Does Deno.env.toObject() not support partial environment variable access?

[alex-deev]

Version

Deno 2.7.12

Repro Code

index.ts:

console.log(Deno.env.toObject());

Run with:

deno run --allow-env=PWD index.ts

Or replace PWD with other valid env var.

Actual Result

Permission system requests wide environment variable access.

┏ ⚠️  Deno requests env access.
┠─ To see a stack trace for this prompt, set the DENO_TRACE_PERMISSIONS environmental variable.
┠─ Learn more at: https://docs.deno.com/go/--allow-env
┠─ Run again with --allow-env to bypass this prompt.
┗ Allow? [y/n/A] (y = yes, allow; n = no, deny; A = allow all env permissions) > 

Expected Result

Deno just reads the allowed environment variables, permission system does not request for more.

[Object: null prototype] { PWD: "/project/workspace" }

Notes

The official Deno blog post for Deno 2.6 shows a similar example:

$ SOME_SECRET=foo deno run --allow-env=SOME_SECRET main.ts
{ SOME_SECRET: "foo" }

Did I misunderstood or missed something? Is that an expected behavior?

[felipeinf]

this looks like expected behavior tbh. Deno.env.toObject() needs to read all env vars to build the object, so --allow-env=PWD isn't enough — it only grants access to that one var.
If you just need PWD:

console.log(Deno.env.get("PWD"));

the blog post is a different story — it clearly shows toObject() working with --allow-env=SOME_SECRET and returning a filtered object. So either that was the actual behavior back in 2.6 and something changed, or the blog post is just wrong. Might be worth opening a separate docs issue for that

[everton-dgn]

Building on @felipeinf's answer about the blog post being off: I'm fairly sure the apparent filtering in the 2.6 post is a side effect of how the example is launched, not a real permission narrowing.

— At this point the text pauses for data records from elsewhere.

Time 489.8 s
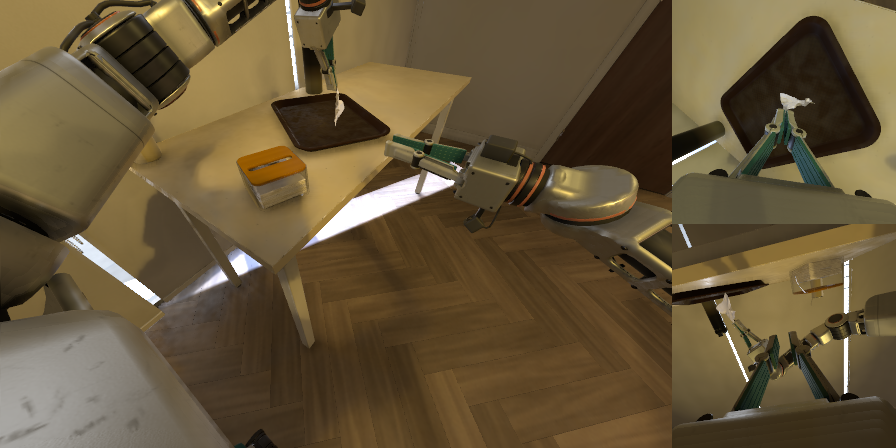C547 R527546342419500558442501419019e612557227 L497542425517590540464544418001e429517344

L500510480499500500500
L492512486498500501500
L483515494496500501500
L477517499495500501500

That example invokes the script with a shell prefix like SOME_SECRET=foo deno run .... The shell sets that one variable in the child process before deno starts, so the real process env the script inherits only has that variable plus whatever Deno/libc seed it with. When the script calls toObject(), the enumeration returns what looks like a filtered result, but it's actually enumerating the full (very small) environment. Run the same code from a normal shell where PATH, HOME, SHELL etc. are all inherited, and toObject() demands broad --allow-env again.

So the permission model is consistent: Deno.env.toObject() needs unrestricted --allow-env because enumeration is itself the side effect. A granular --allow-env=PWD never gates toObject, and there's no way for it to, since it'd have to read every var name to know which ones to filter.

For one-off access:

const pwd = Deno.env.get("PWD"); // works with --allow-env=PWD

Worth opening a docs issue on the 2.6 post so the example is clearer about what the shell prefix is doing vs what the permission is doing.